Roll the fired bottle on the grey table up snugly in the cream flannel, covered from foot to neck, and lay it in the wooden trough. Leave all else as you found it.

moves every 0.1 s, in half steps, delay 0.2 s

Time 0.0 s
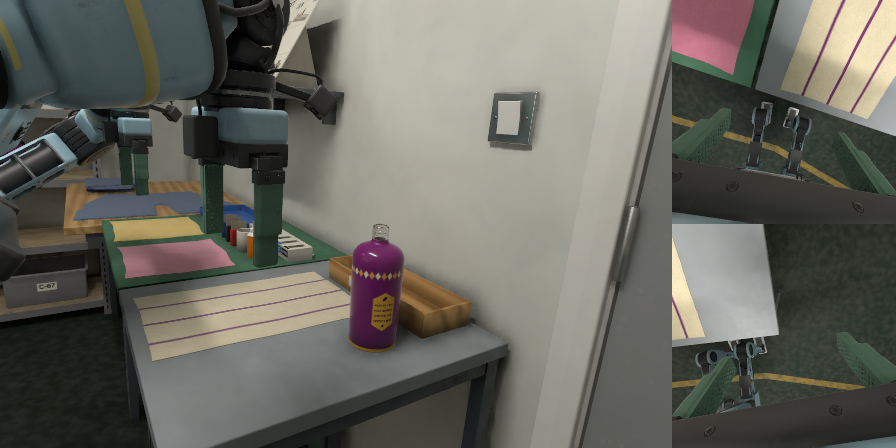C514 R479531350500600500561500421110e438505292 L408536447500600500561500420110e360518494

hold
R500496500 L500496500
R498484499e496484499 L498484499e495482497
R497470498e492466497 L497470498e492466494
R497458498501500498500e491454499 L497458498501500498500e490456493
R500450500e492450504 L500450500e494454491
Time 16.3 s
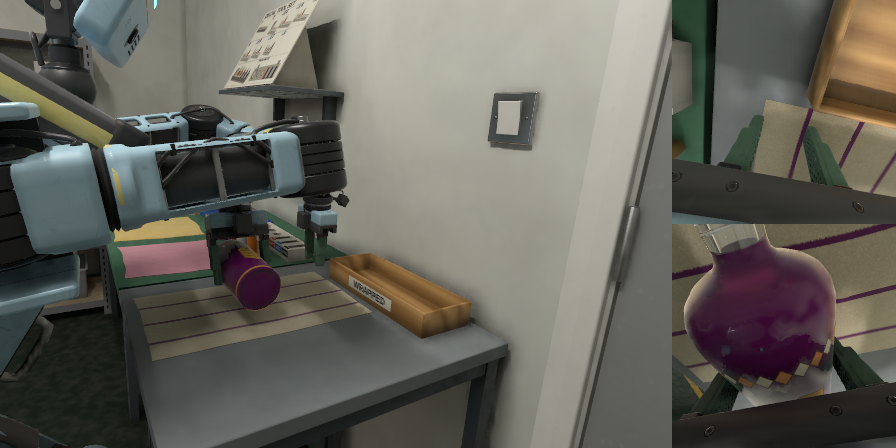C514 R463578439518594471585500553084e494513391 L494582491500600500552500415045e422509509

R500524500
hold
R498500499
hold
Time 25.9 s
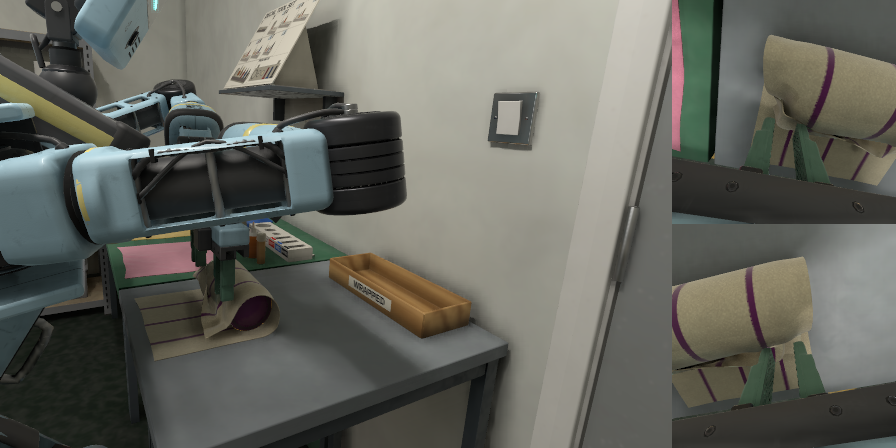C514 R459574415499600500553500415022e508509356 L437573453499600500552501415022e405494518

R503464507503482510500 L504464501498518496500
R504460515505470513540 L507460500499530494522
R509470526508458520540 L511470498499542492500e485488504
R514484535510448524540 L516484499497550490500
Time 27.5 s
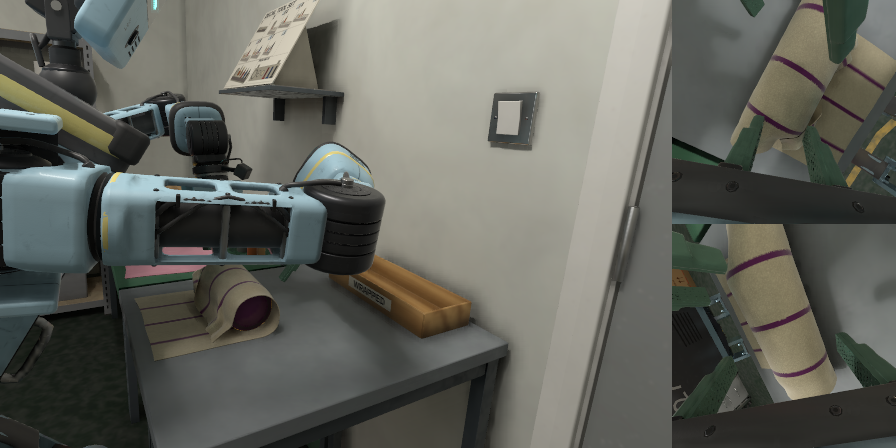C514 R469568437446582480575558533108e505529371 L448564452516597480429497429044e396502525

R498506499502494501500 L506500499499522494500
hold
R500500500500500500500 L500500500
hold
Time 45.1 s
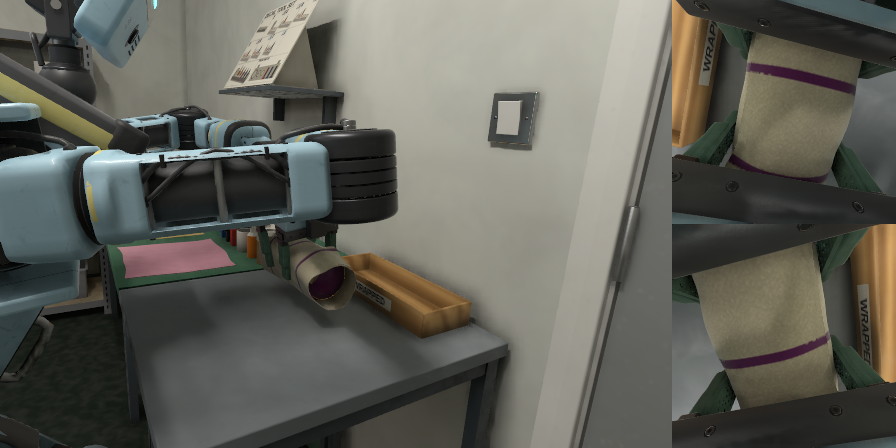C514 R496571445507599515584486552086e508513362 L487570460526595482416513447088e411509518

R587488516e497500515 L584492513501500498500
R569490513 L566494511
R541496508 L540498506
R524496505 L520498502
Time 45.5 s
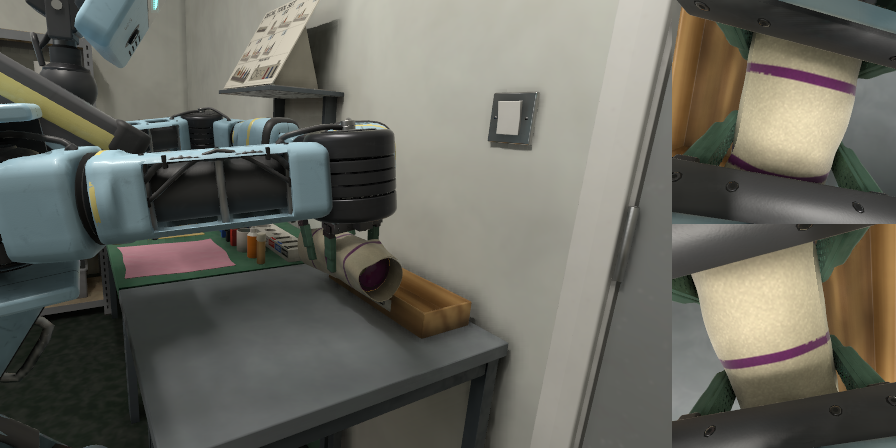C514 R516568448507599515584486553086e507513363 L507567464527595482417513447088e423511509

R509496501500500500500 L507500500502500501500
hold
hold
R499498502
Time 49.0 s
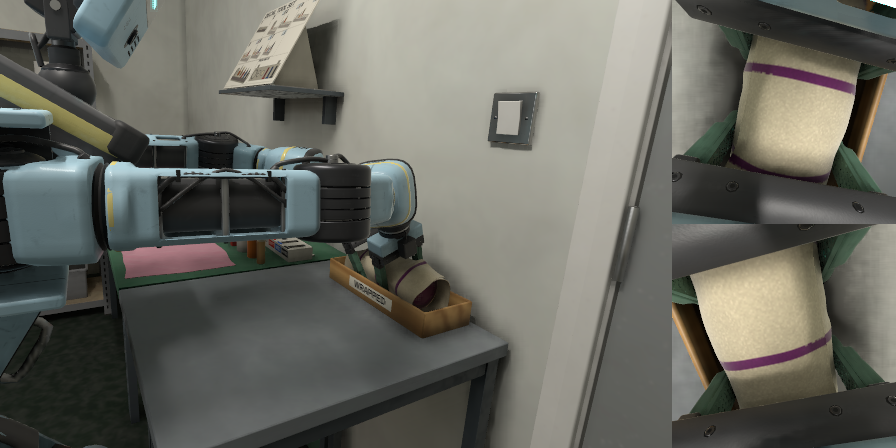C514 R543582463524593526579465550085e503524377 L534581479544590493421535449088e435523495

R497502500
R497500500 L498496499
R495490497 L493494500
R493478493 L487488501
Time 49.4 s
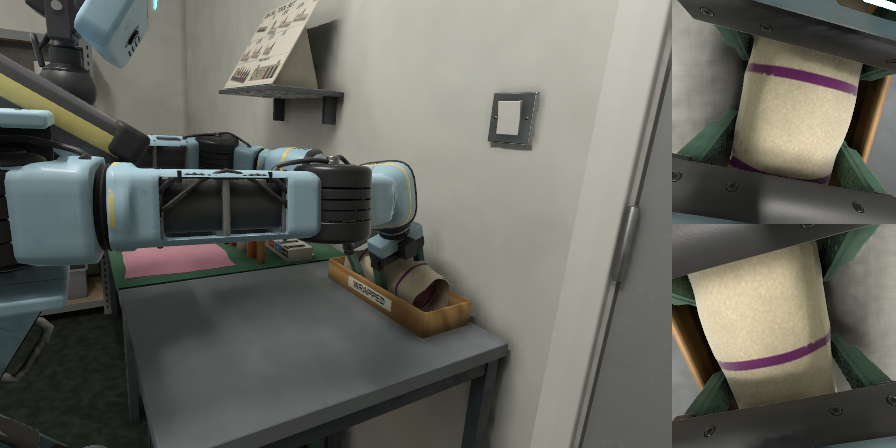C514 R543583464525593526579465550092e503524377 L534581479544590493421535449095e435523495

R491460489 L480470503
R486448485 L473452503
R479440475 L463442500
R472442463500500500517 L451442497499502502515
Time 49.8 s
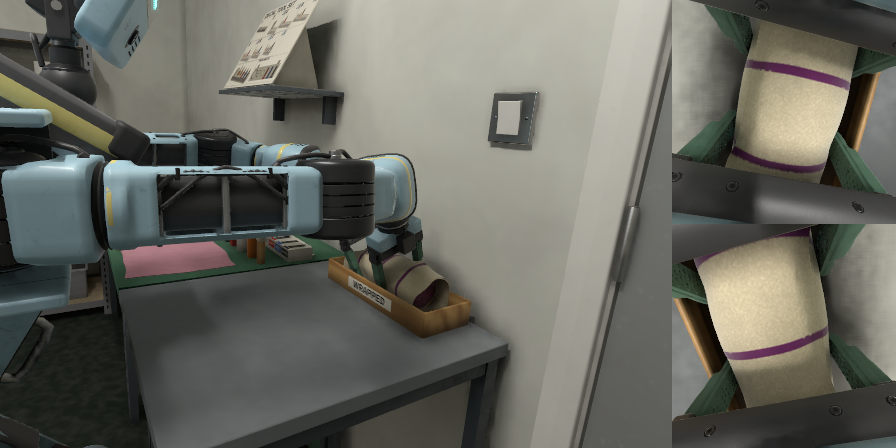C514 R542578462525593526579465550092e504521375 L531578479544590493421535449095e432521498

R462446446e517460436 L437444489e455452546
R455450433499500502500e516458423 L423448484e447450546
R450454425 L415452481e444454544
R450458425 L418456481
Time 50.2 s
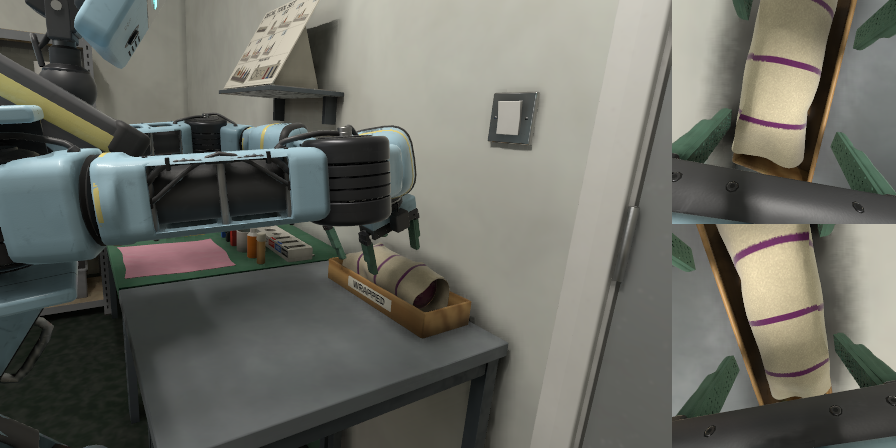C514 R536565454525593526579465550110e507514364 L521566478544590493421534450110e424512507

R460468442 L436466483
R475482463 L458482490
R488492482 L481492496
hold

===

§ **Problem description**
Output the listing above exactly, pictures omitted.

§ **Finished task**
Roll the fired bottle on the grey table up snugly in the cream flannel, covered from foot to neck, and lay it in the wooden trough. Leave all else as you found it.

moves every 0.1 s, in half steps, delay 0.2 s

Time 0.0 s
C514 R479531350500600500561500421110e438505292 L408536447500600500561500420110e360518494

hold
R500496500 L500496500
R498484499e496484499 L498484499e495482497
R497470498e492466497 L497470498e492466494
R497458498501500498500e491454499 L497458498501500498500e490456493
R500450500e492450504 L500450500e494454491
Time 16.3 s
C514 R463578439518594471585500553084e494513391 L494582491500600500552500415045e422509509

R500524500
hold
R498500499
hold
Time 25.9 s
C514 R459574415499600500553500415022e508509356 L437573453499600500552501415022e405494518

R503464507503482510500 L504464501498518496500
R504460515505470513540 L507460500499530494522
R509470526508458520540 L511470498499542492500e485488504
R514484535510448524540 L516484499497550490500
Time 27.5 s
C514 R469568437446582480575558533108e505529371 L448564452516597480429497429044e396502525

R498506499502494501500 L506500499499522494500
hold
R500500500500500500500 L500500500
hold
Time 45.1 s
C514 R496571445507599515584486552086e508513362 L487570460526595482416513447088e411509518

R587488516e497500515 L584492513501500498500
R569490513 L566494511
R541496508 L540498506
R524496505 L520498502
Time 45.5 s
C514 R516568448507599515584486553086e507513363 L507567464527595482417513447088e423511509

R509496501500500500500 L507500500502500501500
hold
hold
R499498502
Time 49.0 s
C514 R543582463524593526579465550085e503524377 L534581479544590493421535449088e435523495

R497502500
R497500500 L498496499
R495490497 L493494500
R493478493 L487488501
Time 49.4 s
C514 R543583464525593526579465550092e503524377 L534581479544590493421535449095e435523495

R491460489 L480470503
R486448485 L473452503
R479440475 L463442500
R472442463500500500517 L451442497499502502515
Time 49.8 s
C514 R542578462525593526579465550092e504521375 L531578479544590493421535449095e432521498

R462446446e517460436 L437444489e455452546
R455450433499500502500e516458423 L423448484e447450546
R450454425 L415452481e444454544
R450458425 L418456481
Time 50.2 s
C514 R536565454525593526579465550110e507514364 L521566478544590493421534450110e424512507

R460468442 L436466483
R475482463 L458482490
R488492482 L481492496
hold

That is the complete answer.